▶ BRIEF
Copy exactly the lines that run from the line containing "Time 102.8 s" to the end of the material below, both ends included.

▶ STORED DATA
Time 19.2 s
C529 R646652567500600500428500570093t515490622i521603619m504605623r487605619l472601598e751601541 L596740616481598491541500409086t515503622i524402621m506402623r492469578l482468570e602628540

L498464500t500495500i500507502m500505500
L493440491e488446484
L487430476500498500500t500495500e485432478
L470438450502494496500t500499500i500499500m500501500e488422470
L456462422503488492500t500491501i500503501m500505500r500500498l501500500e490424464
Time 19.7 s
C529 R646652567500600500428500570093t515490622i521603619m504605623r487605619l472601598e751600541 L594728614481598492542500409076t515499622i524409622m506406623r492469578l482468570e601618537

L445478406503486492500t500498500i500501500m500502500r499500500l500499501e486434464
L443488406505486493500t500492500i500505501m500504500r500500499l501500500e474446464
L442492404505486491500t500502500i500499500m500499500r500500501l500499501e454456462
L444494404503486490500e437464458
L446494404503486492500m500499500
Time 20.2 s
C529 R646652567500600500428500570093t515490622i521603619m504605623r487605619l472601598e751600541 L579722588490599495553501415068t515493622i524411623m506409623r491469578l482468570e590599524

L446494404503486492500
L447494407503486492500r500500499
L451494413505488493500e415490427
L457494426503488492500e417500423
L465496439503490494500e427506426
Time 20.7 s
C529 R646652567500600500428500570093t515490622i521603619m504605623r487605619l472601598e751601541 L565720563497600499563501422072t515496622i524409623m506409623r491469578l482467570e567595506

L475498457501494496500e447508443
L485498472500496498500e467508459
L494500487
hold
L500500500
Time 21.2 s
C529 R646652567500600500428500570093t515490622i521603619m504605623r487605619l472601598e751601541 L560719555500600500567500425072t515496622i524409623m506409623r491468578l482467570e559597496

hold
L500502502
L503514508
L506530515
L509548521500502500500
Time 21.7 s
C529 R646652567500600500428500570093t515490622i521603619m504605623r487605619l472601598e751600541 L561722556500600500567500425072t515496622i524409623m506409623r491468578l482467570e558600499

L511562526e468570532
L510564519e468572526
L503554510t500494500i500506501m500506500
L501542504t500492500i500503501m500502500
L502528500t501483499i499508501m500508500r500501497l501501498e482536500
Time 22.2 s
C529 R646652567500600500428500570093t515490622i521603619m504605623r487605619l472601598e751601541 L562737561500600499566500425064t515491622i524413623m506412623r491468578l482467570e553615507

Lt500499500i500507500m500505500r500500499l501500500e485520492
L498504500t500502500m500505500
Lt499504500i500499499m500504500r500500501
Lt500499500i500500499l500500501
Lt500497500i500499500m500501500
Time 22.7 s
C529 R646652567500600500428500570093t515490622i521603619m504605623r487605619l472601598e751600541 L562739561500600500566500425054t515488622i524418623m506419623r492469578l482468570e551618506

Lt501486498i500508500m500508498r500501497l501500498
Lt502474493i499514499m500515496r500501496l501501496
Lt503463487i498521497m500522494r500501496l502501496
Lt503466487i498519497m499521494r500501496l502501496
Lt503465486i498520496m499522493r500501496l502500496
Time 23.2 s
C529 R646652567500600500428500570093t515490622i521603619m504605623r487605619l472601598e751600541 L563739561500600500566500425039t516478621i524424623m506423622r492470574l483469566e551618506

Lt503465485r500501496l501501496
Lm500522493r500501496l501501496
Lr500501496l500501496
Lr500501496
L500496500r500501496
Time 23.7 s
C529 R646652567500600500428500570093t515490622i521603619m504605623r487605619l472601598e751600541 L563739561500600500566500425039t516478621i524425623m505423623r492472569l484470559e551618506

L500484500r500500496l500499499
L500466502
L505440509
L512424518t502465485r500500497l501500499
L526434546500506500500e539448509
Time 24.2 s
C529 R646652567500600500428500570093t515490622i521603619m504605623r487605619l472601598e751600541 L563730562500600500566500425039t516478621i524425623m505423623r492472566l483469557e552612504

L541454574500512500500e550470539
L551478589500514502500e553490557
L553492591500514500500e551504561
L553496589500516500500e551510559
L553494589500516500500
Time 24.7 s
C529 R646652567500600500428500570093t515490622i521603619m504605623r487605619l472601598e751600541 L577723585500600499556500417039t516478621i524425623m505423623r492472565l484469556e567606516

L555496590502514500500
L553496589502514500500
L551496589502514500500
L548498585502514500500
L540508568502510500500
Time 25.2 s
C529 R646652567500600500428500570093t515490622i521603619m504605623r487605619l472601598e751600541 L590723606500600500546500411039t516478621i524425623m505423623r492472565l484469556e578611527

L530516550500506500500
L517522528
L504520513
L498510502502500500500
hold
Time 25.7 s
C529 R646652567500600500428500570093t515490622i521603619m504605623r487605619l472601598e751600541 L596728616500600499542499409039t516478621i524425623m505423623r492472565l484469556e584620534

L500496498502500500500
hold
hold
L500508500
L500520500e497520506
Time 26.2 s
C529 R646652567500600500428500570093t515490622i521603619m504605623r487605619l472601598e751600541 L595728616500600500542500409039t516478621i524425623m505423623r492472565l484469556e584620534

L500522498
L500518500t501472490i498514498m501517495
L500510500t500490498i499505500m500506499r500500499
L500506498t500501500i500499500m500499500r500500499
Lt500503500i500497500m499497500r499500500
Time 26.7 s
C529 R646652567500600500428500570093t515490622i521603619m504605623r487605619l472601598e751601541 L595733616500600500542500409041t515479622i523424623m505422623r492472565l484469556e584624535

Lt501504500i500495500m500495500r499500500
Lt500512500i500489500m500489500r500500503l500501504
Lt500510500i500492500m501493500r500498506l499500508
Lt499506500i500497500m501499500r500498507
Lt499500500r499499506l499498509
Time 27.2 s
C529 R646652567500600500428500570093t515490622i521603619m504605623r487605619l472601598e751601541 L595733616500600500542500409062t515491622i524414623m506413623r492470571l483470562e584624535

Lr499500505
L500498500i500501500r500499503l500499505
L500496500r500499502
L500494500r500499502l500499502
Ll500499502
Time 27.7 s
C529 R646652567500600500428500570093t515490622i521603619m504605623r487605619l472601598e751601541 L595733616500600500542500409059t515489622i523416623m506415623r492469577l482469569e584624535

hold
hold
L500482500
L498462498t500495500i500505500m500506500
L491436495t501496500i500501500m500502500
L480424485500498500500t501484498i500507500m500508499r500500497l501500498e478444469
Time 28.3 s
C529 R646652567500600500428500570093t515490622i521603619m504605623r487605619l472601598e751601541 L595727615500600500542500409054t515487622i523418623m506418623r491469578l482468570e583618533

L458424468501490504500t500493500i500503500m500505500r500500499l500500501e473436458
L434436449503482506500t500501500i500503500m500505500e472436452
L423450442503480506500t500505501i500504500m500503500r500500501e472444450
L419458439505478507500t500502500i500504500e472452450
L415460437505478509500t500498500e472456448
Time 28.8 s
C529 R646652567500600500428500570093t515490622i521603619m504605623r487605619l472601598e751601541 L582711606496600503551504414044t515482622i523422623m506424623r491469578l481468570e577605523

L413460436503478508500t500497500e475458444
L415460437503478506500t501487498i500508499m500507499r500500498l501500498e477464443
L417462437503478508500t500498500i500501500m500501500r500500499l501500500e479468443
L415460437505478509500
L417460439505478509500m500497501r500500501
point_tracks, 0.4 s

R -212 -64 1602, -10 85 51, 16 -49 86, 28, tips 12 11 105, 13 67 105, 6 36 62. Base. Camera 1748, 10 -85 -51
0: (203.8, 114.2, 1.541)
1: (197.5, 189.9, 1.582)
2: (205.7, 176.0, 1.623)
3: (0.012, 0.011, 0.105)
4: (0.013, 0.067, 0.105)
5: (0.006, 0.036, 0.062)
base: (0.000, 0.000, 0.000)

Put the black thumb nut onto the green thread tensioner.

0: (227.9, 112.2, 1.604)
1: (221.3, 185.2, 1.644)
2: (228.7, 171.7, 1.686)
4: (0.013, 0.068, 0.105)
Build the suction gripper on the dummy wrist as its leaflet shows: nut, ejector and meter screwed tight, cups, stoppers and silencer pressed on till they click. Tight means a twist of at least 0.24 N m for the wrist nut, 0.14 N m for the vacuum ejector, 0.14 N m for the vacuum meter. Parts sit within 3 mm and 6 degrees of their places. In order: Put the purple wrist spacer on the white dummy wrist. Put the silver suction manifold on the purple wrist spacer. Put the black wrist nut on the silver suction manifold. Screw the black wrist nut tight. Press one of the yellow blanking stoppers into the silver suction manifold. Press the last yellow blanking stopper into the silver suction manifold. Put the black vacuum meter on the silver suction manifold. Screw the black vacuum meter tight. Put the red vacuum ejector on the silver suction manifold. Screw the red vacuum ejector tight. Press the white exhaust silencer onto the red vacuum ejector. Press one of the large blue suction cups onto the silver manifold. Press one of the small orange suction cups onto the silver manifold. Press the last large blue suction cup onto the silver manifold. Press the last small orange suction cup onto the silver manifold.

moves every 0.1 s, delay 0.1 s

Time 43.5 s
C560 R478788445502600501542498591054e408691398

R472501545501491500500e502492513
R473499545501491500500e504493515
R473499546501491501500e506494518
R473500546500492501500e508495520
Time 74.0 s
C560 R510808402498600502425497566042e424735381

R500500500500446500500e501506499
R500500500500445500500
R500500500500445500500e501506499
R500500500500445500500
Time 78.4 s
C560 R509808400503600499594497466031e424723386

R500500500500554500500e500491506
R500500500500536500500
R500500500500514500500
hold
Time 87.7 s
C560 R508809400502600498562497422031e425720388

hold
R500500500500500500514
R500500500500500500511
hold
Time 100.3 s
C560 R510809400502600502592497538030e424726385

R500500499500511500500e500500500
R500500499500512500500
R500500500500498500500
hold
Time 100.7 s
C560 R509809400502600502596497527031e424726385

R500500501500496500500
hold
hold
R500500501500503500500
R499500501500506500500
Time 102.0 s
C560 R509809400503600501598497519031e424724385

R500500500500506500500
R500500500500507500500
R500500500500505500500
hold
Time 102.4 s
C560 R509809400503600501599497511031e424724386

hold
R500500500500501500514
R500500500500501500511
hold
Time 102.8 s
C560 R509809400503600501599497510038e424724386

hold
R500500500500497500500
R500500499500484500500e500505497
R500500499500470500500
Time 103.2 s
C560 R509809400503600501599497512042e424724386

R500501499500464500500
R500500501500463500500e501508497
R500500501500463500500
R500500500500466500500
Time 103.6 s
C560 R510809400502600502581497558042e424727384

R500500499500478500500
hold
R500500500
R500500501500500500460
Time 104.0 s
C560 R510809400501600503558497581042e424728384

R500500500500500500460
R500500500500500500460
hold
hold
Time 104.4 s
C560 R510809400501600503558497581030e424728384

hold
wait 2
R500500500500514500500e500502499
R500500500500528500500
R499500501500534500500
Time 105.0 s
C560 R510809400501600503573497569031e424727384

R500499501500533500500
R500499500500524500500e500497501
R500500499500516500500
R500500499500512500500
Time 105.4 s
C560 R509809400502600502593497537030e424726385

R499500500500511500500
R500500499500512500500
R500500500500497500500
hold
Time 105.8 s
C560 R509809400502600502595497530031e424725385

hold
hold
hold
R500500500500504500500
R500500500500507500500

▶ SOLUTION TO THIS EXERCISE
Time 102.8 s
C560 R509809400503600501599497510038e424724386

hold
R500500500500497500500
R500500499500484500500e500505497
R500500499500470500500
Time 103.2 s
C560 R509809400503600501599497512042e424724386

R500501499500464500500
R500500501500463500500e501508497
R500500501500463500500
R500500500500466500500
Time 103.6 s
C560 R510809400502600502581497558042e424727384

R500500499500478500500
hold
R500500500
R500500501500500500460
Time 104.0 s
C560 R510809400501600503558497581042e424728384

R500500500500500500460
R500500500500500500460
hold
hold
Time 104.4 s
C560 R510809400501600503558497581030e424728384

hold
wait 2
R500500500500514500500e500502499
R500500500500528500500
R499500501500534500500
Time 105.0 s
C560 R510809400501600503573497569031e424727384

R500499501500533500500
R500499500500524500500e500497501
R500500499500516500500
R500500499500512500500
Time 105.4 s
C560 R509809400502600502593497537030e424726385

R499500500500511500500
R500500499500512500500
R500500500500497500500
hold
Time 105.8 s
C560 R509809400502600502595497530031e424725385

hold
hold
hold
R500500500500504500500
R500500500500507500500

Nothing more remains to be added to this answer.